此函数将函数定义放在其自己的链接部分中 .text._ZNK5thingIjE2idEv将在需要时输出,并合并到 链接目标文件的程序的.text(即代码)部分.一种 这样的链接部分,即.text.<function_name>被称为 function-section . 这是一个仅包含 函数<function_name>定义的代码段.

This one puts the function definition in a linkage section of its own called .text._ZNK5thingIjE2idEv that will be output, if it's needed, merged into the .text (i.e. code) section of program in which the object file is linked. A linkage section like that, i.e. .text.<function_name> is called a function-section. It's a code section that contains only the definition of function <function_name>.

指令:

.weak   _ZNK5thingIjE2idEv

至关重要.它将thing<unsigned int>::id() const分类为符号. GNU链接器可以识别 strong 符号和 weak 符号.要获得强烈的象征, 链接器在链接中仅接受一个定义.如果还有更多,它将给出倍数 -定义错误.但是对于弱符号,它可以容忍任何数量的定义, 选一个.如果弱定义的符号在链接中也具有(仅一个)强定义,则 会选择强定义.如果符号具有多个弱定义而没有强定义, 那么链接器可以任意选择任何一个弱定义.

is crucial. It classifies thing<unsigned int>::id() const as a weak symbol. The GNU linker recognises strong symbols and weak symbols. For a strong symbol, the linker will accept only one definition in the linkage. If there are more, it will give a multiple -definition error. But for a weak symbol, it will tolerate any number of definitions, and pick one. If a weakly defined symbol also has (just one) strong definition in the linkage then the strong definition will be picked. If a symbol has multiple weak definitions and no strong definition, then the linker can pick any one of the weak definitions, arbitrarily.

指令:

.type   _ZNK5thingIjE2idEv, @function

thing<unsigned int>::id()分类为引用函数-而不是数据.

classifies thing<unsigned int>::id() as referring to a function - not data.

然后在定义主体中,代码在地址处进行汇编 用弱的全局符号_ZNK5thingIjE2idEv标记,局部相同 标记为.LFB2.代码返回3840(= 0xf00).
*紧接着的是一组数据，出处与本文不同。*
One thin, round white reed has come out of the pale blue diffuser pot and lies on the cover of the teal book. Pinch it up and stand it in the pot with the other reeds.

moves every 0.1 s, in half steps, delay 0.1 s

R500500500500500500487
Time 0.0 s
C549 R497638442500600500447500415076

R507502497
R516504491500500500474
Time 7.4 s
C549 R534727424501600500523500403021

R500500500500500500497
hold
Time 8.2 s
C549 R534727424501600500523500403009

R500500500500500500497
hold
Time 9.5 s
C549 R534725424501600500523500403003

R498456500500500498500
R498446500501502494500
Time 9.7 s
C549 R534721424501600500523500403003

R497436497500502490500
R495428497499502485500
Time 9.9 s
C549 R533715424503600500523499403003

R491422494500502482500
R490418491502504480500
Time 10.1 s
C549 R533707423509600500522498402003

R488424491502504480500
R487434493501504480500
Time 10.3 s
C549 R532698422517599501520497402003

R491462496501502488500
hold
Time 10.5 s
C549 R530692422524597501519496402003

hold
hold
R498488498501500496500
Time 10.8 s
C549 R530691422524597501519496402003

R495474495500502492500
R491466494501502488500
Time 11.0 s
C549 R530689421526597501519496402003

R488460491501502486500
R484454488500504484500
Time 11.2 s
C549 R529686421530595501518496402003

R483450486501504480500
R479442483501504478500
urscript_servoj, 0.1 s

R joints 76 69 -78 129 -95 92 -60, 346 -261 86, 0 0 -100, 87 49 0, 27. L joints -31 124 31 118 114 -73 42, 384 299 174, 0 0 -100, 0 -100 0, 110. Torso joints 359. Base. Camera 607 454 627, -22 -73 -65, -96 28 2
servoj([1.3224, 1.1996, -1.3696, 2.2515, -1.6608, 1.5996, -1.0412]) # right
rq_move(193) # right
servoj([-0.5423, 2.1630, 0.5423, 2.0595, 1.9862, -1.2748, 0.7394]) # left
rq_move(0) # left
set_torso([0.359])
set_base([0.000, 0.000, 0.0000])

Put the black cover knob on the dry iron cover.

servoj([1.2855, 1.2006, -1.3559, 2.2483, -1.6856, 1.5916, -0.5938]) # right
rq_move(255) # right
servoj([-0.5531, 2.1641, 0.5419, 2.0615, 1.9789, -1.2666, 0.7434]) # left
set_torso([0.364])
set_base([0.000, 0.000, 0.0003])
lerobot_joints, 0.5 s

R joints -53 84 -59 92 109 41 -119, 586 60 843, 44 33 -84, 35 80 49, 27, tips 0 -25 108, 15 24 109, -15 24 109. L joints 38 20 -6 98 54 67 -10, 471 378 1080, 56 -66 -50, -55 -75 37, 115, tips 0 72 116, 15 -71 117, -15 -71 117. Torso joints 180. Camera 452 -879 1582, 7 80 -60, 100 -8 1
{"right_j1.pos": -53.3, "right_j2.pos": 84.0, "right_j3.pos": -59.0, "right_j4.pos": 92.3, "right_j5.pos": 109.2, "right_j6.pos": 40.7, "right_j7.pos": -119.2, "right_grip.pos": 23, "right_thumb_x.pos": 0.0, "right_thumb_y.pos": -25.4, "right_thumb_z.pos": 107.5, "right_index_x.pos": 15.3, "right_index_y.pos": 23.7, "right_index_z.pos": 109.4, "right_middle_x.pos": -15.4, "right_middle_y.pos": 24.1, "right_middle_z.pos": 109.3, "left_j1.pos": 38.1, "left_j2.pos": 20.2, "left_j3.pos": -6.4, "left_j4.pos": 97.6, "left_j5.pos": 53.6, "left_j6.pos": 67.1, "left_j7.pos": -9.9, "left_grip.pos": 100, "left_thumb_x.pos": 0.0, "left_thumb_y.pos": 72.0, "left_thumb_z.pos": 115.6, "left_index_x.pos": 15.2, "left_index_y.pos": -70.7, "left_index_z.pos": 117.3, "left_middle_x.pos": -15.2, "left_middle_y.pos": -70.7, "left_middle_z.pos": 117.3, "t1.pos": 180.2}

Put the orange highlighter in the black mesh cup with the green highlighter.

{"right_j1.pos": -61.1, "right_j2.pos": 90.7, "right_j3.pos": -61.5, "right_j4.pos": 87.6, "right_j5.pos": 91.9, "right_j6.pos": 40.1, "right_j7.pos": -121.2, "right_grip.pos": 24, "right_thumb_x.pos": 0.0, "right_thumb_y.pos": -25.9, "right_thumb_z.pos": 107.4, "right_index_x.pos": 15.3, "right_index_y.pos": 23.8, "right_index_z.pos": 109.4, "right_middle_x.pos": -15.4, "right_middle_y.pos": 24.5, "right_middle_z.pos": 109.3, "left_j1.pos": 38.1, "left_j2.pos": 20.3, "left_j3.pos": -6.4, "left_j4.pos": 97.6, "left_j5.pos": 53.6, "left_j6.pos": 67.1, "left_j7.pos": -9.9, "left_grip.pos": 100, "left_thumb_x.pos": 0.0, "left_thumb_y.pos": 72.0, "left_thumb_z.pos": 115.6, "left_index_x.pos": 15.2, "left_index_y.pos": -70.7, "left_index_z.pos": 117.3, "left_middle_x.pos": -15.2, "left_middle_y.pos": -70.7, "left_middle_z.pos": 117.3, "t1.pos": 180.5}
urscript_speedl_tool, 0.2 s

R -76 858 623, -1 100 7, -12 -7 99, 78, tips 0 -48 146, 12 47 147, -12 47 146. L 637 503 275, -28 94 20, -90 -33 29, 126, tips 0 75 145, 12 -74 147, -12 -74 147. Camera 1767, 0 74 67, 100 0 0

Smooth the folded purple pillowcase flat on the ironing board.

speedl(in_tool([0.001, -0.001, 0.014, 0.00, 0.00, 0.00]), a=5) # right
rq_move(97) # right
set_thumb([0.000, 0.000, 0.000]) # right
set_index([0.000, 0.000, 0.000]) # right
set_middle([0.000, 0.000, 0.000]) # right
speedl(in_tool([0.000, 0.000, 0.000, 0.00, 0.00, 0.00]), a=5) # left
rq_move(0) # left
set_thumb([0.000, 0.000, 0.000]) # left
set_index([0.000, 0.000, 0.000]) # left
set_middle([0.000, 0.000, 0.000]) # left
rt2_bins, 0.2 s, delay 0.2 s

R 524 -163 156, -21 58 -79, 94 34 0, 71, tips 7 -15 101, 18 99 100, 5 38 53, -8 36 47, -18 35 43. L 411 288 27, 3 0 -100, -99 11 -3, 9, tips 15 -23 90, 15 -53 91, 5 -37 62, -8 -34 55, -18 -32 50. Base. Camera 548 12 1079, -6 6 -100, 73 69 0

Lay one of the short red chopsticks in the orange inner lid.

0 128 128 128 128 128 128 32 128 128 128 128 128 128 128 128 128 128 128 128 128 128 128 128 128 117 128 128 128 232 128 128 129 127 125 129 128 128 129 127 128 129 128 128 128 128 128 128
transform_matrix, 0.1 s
Then in the body of the definition, the code is assembled at the address labelled by the weak global symbol _ZNK5thingIjE2idEv, the same one locally labelled .LFB2. The code returns 3840 ( = 0xf00).

接下来,我们将以相同的方式编译boo.cpp:

Next we'll compile boo.cpp the same way:

g++ -c -save-temps boo.cpp

并再次查看boo.s

    .section    .text._ZNK5thingIjE2idEv,"axG",@progbits,_ZNK5thingIjE2idEv,comdat
    .align 2
    .weak   _ZNK5thingIjE2idEv
    .type   _ZNK5thingIjE2idEv, @function
_ZNK5thingIjE2idEv:
.LFB2:
    .cfi_startproc
    pushq   %rbp
    .cfi_def_cfa_offset 16
    .cfi_offset 6, -16
    movq    %rsp, %rbp
    .cfi_def_cfa_register 6
    movq    %rdi, -8(%rbp)
    movl    $2816, %eax
    popq    %rbp
    .cfi_def_cfa 7, 8
    ret
    .cfi_endproc

除了作弊外,其他均相同:此定义返回2816(= 0xb00).

It's identical, except for our cheat: this definition returns 2816 ( = 0xb00).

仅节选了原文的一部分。